Resident memory T cells as targets for breast cancer immunotherapy
Published: 04/30/24 8:26 AM
Laura Mackay
Project Description:
Triple-negative breast cancer (TNBC) is an aggressive tumour type with a high risk of progression to metastasis and death. Therefore, there is an urgent need to identify better treatments for this disease. Recently, immunotherapy has emerged as an effective way to destroy cancer cells by boosting the body’s own immune system to destroy tumours, but more work is needed to improve the effectiveness of immunotherapy in breast cancer. Checkpoint blockade is one type of immunotherapy that aims to improve the ability of CD8+ T cells, a special type of immune cell, to seek out and destroy cancer cells, but currently has limited efficacy in TNBC. Prof Laura Mackay and team have identified a type of CD8+ T cell, called tissue-resident memory T cell and found that TNBC patients with more tissue-resident memory T cells have better prognosis and higher survival outcome. Here, the team will seek to understand the genes and proteins that make these cells most effective at killing tumours to design a novel immunotherapy treatment strategy.
Why is this work needed:
Triple-negative breast cancers (TNBC) accounts for up to 15% of all breast cancers, are aggressive, spread fast, and result in poor patient responses to treatments like chemotherapy and radiation therapy. Immunotherapy is a relatively newer form of treatment that acts to stimulate cancer-fighting immune cells to kill cancer cells. While immunotherapy has been successful in the treatment of certain blood cancers, is yet to show efficacy in the treatment of solid cancers, like breast cancer.

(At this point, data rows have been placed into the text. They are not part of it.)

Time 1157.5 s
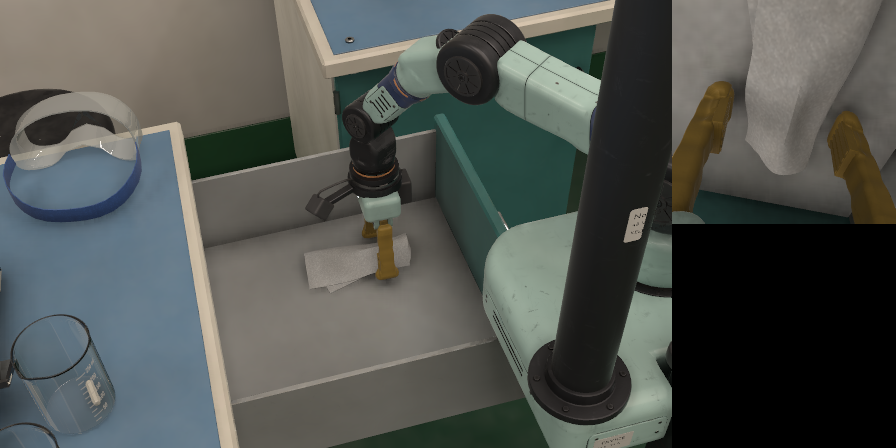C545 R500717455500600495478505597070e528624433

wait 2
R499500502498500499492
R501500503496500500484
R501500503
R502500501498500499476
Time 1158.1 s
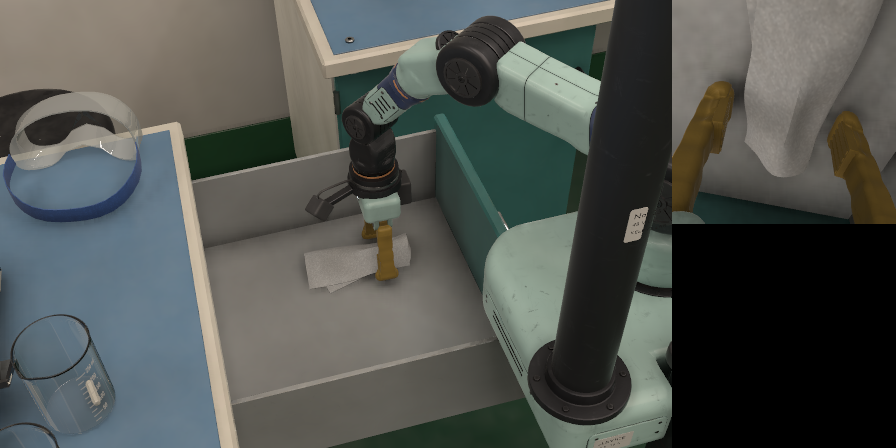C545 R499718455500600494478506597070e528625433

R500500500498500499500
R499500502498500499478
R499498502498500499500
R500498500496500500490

Hence there is a need to develop novel and more effective methods to reinvigorate a patient’s own immune response to fight the cancer to help lower the breast cancer death rate.
Expected outcomes:
Successful outcomes of this study will reveal ways to empower tissue-resident memory T cells to effectively seek and destroy cancer cells as a novel treatment option for TNBC patients who have one of the poorer prognoses amongst all the breast cancer types
Project description:
Triple-negative breast cancer (TNBC), which is an aggressive tumour type with a higher risk for metastasis and poorer prognosis, accounts for up to 15% of breast cancers. Tumour resection surgery, chemotherapy and radiotherapy remain standard treatments for TNBC. It’s now widely acknowledged that immunotherapy which harnesses and reprograms the body’s own immune system can be a powerful way to specifically target and eliminate cancer. Immunotherapy works by boosting cancer-fighting immune cells called CD8+ T cells. However, some CD8+ T cells within a tumour become “exhausted” and lose their ability to kill the tumour. Prior research by Prof Laura Mackay at the University of Melbourne and colleagues have identified a specific type of CD8+ T cells known as tissue-resident memory T cells, and found that TNBC patients with higher levels of tissue-resident memory T cells tend to have better prognosis and higher survival outcome.
In this NBCF-funded study the team aims to examine a novel approach of eradicating cancer cells by enhancing the population of tissue-resident memory T cells, instead of reviving exhausted T cells, currently one of the strategies used to improve immunotherapy. The approach will seek to understand the genes and proteins that make these cells most effective at killing tumours with the aim to use this knowledge to design more effective immunotherapy strategies for TNBC which currently faces limited effective treatment options.